Sunday, July 26, 2009

The Easton Quick Draw

Elena at the Easton Quick Draw street sale.

Girl in a Garden, oils on canvas panel, 9" x 12." Contact Artist for price.

I made plans to paint at the Easton Quick Draw on Saturday morning. I was lucky to find a lady who'd been in one of the same workshops and Lee's still life class last winter had a house in Cambridge, the next town below Easton on Maryland's eastern shore. Brande was so kind to host me for the night, and getting to know her was a real treat.

I had expected a modest country farm house, but her house turned out to be a beautiful historic waterfront estate. She and her husband had bought the run-down property about ten years ago and had lovingly restored it, turning it into a charming place. The house was built in the 1830's; the original farmstead dated from the 1700's. It had fireplaces in most of the rooms, was beautifully decorated with a mixture of antique and contemporary furnishings, all the modern conveniences and gorgeous views of the water.

I started out too late in the morning, reluctant to leave such a beautiful place and apprehensive about the competition, thus didn't arrive in Easton till after ten. I'd scouted out some locations the day before and was pretty sure my best bets were the Historic Society's Garden or a small park a block away (no buildings). The public parking was right next to the shady historic garden and it would be cool on what promised to be a hot day.

About ten other artists were there already, so it was hard to find an empty spot, but I found a corner next to a screeching AC unit. Best yet, another artist had posed a young girl on a bench in the middle of the garden within my field of view-- I had a model for free! Working furiously, I managed to finish a credible painting by twelve and ran back to my car to get the frame & wire, then lugged it all to the next block where the street sale and judging were held. By noon it was blisteringly hot and we had to endure this for the next two hours. After I walked around looking at all the other paintings I sat on the street curb to rest my tired feet.

A lady who had seen me while I painted was interested in buying my painting but she didn't want to pay the price (I thought it reasonable considering the 25% commission to Plein Air Easton); she wanted a bargain. I told her if I hadn't sold the painting toward the end of the event I'd reduce it a little. She returned a bit before two and I knocked off $50. She looked pleadingly at her husband, but he walked on, so I packed up my stuff and took it back to my car. I was surprised to see that many and better paintings by the juried artists didn't sell either.
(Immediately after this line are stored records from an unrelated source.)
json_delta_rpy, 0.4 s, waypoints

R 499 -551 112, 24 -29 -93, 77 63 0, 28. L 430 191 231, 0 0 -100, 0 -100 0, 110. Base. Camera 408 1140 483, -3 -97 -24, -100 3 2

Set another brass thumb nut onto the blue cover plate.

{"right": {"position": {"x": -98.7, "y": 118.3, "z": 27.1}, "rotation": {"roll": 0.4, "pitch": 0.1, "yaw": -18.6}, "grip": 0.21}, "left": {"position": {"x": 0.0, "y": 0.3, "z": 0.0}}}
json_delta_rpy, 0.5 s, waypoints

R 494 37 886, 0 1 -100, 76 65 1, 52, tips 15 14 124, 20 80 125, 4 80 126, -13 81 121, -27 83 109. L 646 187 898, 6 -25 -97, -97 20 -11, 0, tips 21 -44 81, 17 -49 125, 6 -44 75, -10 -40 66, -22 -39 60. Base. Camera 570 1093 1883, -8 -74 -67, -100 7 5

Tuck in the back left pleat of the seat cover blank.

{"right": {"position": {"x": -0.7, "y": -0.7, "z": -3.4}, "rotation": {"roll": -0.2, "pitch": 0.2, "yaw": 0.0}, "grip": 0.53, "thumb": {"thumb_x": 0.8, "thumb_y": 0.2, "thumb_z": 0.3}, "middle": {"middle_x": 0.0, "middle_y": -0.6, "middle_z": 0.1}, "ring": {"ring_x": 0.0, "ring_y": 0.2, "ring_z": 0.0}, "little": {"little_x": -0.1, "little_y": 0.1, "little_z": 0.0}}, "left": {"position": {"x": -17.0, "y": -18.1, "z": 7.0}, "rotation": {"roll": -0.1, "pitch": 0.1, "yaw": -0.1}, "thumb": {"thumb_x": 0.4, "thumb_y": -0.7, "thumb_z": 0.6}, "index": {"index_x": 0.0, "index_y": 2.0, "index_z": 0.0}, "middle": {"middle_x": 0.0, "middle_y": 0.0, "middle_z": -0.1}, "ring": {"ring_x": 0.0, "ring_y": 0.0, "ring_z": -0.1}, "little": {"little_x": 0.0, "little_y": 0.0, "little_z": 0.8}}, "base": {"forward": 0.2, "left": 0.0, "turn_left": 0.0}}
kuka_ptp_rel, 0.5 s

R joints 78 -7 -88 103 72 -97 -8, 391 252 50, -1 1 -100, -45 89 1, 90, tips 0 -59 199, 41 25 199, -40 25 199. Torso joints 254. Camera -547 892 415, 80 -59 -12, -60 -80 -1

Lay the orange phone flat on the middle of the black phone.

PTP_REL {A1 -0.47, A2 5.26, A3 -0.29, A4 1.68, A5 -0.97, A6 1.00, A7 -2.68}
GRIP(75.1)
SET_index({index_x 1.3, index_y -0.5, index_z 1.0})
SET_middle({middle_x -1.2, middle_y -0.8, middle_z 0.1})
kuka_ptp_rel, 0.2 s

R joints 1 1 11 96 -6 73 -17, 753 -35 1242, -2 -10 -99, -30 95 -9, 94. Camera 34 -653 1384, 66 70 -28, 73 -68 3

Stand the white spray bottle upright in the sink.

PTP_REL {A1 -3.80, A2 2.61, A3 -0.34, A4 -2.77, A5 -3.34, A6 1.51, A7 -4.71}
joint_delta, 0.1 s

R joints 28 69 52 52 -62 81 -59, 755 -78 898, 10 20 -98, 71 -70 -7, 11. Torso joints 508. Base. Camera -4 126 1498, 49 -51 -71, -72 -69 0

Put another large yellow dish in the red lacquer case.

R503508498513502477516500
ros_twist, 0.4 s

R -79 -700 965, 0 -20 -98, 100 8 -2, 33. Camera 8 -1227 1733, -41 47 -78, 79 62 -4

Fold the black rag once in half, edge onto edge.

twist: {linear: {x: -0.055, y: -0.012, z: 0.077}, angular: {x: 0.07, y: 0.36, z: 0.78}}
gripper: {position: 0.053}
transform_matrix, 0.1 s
Afterward I stopped at a small sandwich shop to pick up a cheap lunch and took it back to eat in the garden. At this hour the garden was deliciously quiet, a gentle breeze blowing through the crepe myrtles. I was the only person there and the food and relaxation revived me after the morning's pressure.

After lunch I walked over to the Easton Academy to see the juried artists' work and the award-winners. Many of the artists were different from last year and it seemed to me that some of these artists' work was not as strong. I wonder how this level of artists circulates around these plein air events, trying their luck one year here, another year there. I imagine the jurors don't pick the same artists year in and out, though the jurors are usually different too.

It was a bit after three when I finished there and remembered that master artist Kenn Backhaus was doing a portrait demo at the Troika Gallery from 3:00-5:30 PM. The demo was on the sidewalk in front of the gallery. Kenn had already toned his background and sketched out the model's face in pencil. He was just starting to put in the first darks: the eyes and areas around them, then the forehead shaded by the model's beret. It was miraculous how the features began to emerge right from the start. I propped myself against a conveniently located lampost--so worn out I literally needed the support. My feet were killing me but there were no seats available--I should have thought to bring my portable stool. Around five Kenn gave the model his second break and a couple who had been sitting in camping chairs got up--I asked if I might occupy one while they were gone and they kindly consented. As soon as I sat down I started to doze off, struggling to stay alert to watch as Kenn continued to transform his painting, stroke by stroke, into a lively likeness.

After the demo I walked to the South Street Gallery to see Camille Przewodek's show and hear her gallery talk on color. I liked her a lot. Over the years I've heard a good deal about Henry Hensche and read his book, but her take on him revealed yet another aspect of this great artist and teacher. I think I'll be ready for her workshop next year, God willing.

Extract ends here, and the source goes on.